動もすれば世界を揺るがすかも知れない、あの覆面怪人の一件よりも……
俺と陽子の久しぶりの時間……つまりそっちの方があからさまに不満度が高いという困ったお姫様。
「陽……あのな、一応言っておくが、ここまで来て会わないという選択肢はないぞ。相手は一応大国の元女王だし、こっちから提案して態々……」
そして俺は陽子が気乗りしないもう一つの理由……
それに言及して釘を刺す。
「解っているわ、ちょっと抵抗してみただけよ……状況に託けて、ここぞとばかりに嫌がらせをする最嘉がちょっと癪に障ったから」
――おいおい……嫌がらせって……
そして、そんな可愛らしい?反抗期を見せた後に、暗黒の美姫は十三院 十三子に付き添われて退出していった。
――
―
「……で、七子さん。ひとつ気になってたんだけど、実際どうやってここに辿り着いたんだ?」
急にガランとした感のある急造執務室で……
再び残った執務を続ける前に、一度気分を切り替えようと取りあえず残った七子に雑談を振った。
報告ではこの七山 七子は、他の者達を逃がすため孤軍奮闘し、最終的に敵の虜囚となったと聞いた。
なのに、六王 六実達がこの香賀城に到着してからほぼ二時間後には、こうしてここに”しれっ”と現れたのだ。

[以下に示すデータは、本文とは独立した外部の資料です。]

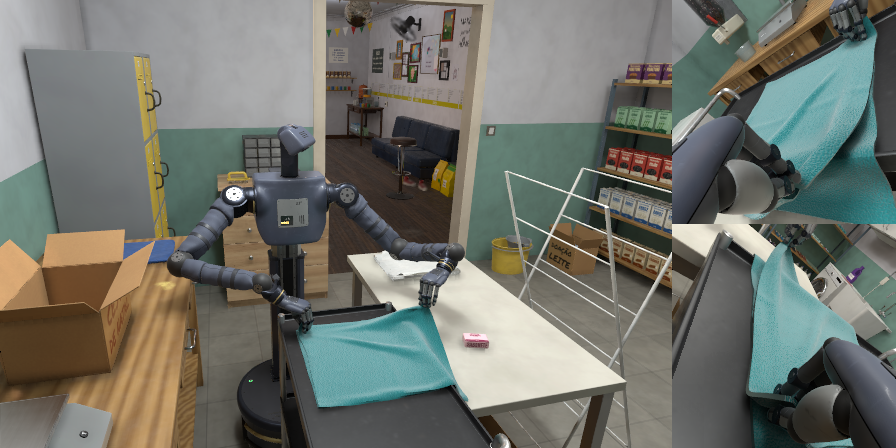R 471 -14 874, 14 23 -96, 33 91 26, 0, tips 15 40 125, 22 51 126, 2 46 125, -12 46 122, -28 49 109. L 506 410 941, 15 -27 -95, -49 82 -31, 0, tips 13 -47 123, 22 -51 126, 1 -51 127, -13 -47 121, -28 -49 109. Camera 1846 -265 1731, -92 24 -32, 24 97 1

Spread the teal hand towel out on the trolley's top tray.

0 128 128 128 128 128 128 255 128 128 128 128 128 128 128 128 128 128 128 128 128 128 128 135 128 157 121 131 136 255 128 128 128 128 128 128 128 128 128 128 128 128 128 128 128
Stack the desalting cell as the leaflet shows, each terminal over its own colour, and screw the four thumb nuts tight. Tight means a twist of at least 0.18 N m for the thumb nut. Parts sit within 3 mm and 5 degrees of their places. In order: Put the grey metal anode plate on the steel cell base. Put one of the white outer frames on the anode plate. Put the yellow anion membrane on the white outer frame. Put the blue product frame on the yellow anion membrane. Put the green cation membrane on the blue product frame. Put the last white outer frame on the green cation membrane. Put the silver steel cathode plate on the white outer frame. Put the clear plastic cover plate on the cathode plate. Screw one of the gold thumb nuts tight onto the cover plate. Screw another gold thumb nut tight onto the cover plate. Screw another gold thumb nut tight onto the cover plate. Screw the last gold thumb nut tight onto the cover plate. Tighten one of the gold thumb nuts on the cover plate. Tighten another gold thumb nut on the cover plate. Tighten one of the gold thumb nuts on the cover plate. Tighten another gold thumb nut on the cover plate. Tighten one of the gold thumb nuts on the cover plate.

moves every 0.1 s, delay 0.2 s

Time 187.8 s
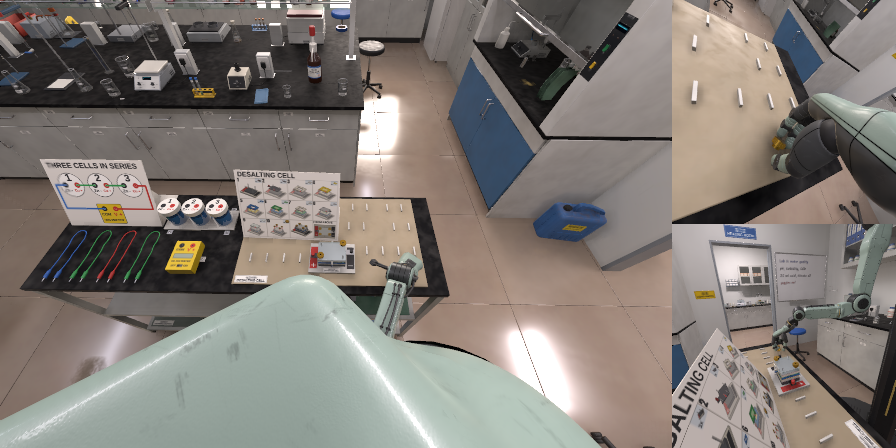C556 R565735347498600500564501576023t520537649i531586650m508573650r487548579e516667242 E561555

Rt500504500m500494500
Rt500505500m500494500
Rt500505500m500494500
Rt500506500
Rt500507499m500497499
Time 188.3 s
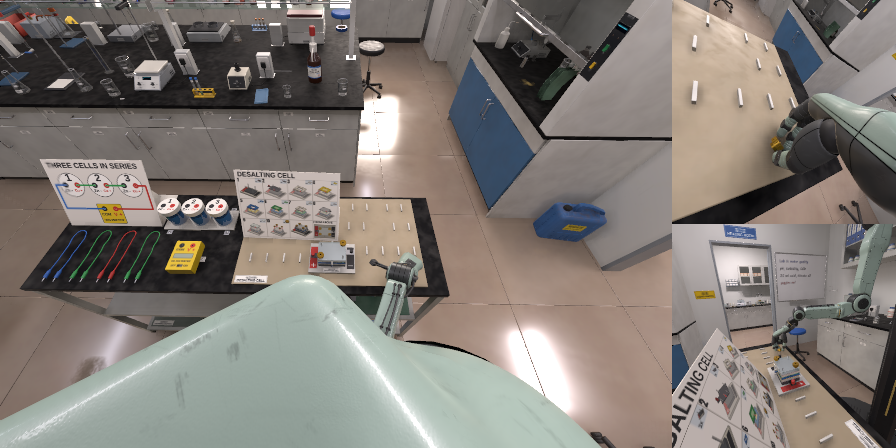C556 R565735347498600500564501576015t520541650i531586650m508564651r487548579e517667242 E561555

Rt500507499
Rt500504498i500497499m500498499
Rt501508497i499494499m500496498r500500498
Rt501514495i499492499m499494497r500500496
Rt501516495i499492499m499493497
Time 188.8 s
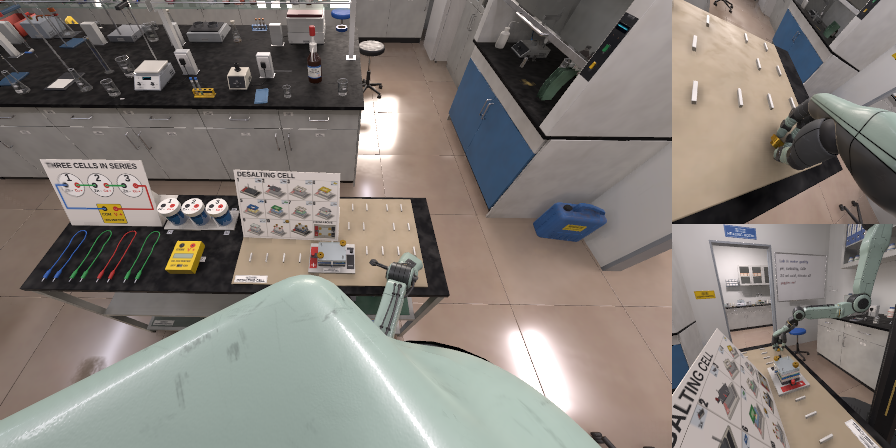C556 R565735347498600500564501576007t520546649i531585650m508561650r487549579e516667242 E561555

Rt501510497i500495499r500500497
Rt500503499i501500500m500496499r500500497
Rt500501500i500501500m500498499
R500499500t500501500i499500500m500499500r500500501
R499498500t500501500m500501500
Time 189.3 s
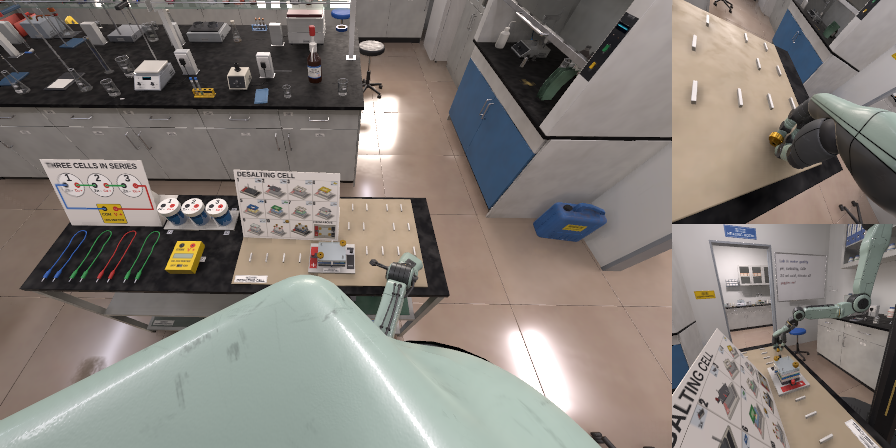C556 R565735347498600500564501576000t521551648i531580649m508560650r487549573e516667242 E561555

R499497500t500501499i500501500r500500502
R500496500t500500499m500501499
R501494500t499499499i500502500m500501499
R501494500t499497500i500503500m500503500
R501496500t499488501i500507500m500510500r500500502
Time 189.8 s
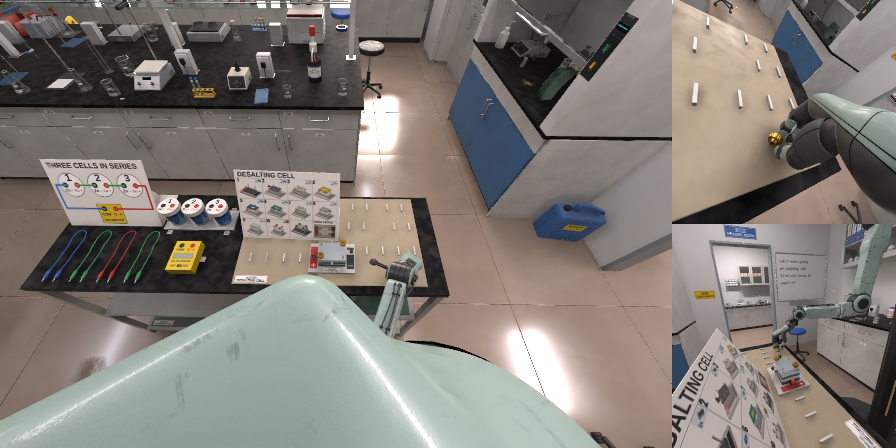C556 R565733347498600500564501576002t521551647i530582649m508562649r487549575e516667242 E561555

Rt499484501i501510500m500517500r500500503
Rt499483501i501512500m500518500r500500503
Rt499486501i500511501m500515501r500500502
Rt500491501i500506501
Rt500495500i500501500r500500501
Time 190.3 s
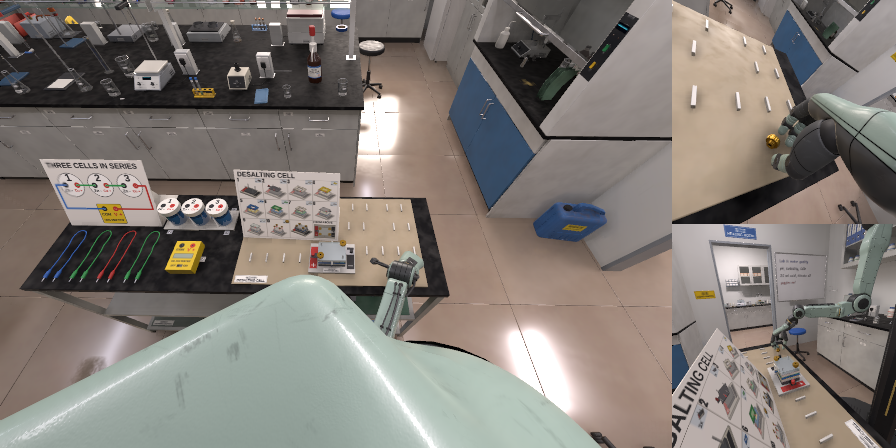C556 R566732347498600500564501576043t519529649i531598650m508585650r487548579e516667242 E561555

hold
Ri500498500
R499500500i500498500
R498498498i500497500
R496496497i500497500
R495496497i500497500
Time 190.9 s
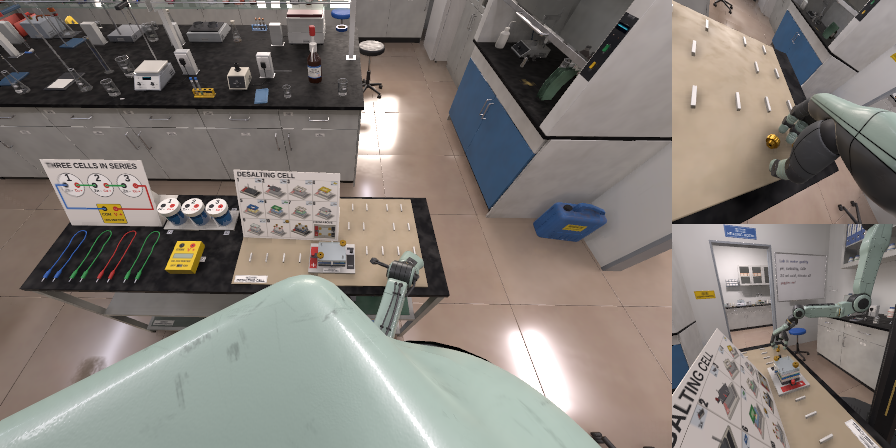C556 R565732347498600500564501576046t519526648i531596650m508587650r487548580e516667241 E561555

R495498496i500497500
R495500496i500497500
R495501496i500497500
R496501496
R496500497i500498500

俺は今更だが、その辺の経緯がちょっとばかり気になっていた。
「あ、はい……隙を見て逃げて参りました」
――だろうな、状況的に……けど、
「七子さんは、”縄抜け”とかできるのか?」
さりげなく聞いてみる。
「ふふ、最嘉様はおかしな事を聞かれるのですね、勿論ですわ」
――勿論らしい……
「給仕女の嗜みです」
そしてハッキリと、然も当然の如き言い様で女は微笑む。
「なるほど、一流の給仕女となると”縄抜け”ことも修めるのか……」
「嗜みです」
「なるほど」
「……」
「……」
――な、わけねぇぇっー!!
「最嘉様?」
「い、いや……なんでもない」
「はぁ?……そうですか」
――”しれっ”としやがって……この得体の知れない給仕女が!
「最嘉様、それよりも書類仕事が残っているのなら、不肖の身ですがこの七山 七子が……」
そして机の上に積み上げられた書類の山……
既に最初の五分の一ほどにはなってはいるが、それに視線を移して給仕女は俺に言う。
「いや、それよりも、花房 清奈の所に寄ってから休息したらどうだ?」
結構ハードな任務直後、俺はそんなことはおくびにも出さない女、七子を気遣った。
「はい、お心遣い感謝致します。ですがお気遣い無……く?……花房様のところですか!?」
予想通りというか、そう言った返事が返ってきた後、彼女は俺の言葉に入っていたその人物の名に引っかかった様子だ。
「七子さん……肩、ちょっとばかり無理に曲げたろ?」
――多分、縄抜けの時に……
俺は香賀城内の大広間に到着した七子に会ったときから、彼女の所作からどこか負傷しているかもという違和感を感じていた。
それが先程の話と結びついたのだ。
「……」
暫し俺の顔をマジマジと見た後、忍者擬きの給仕女は……
「流石は最嘉様です!」
少し驚いた表情を見せた後、そう言って実に良い笑顔で微笑んだのだった。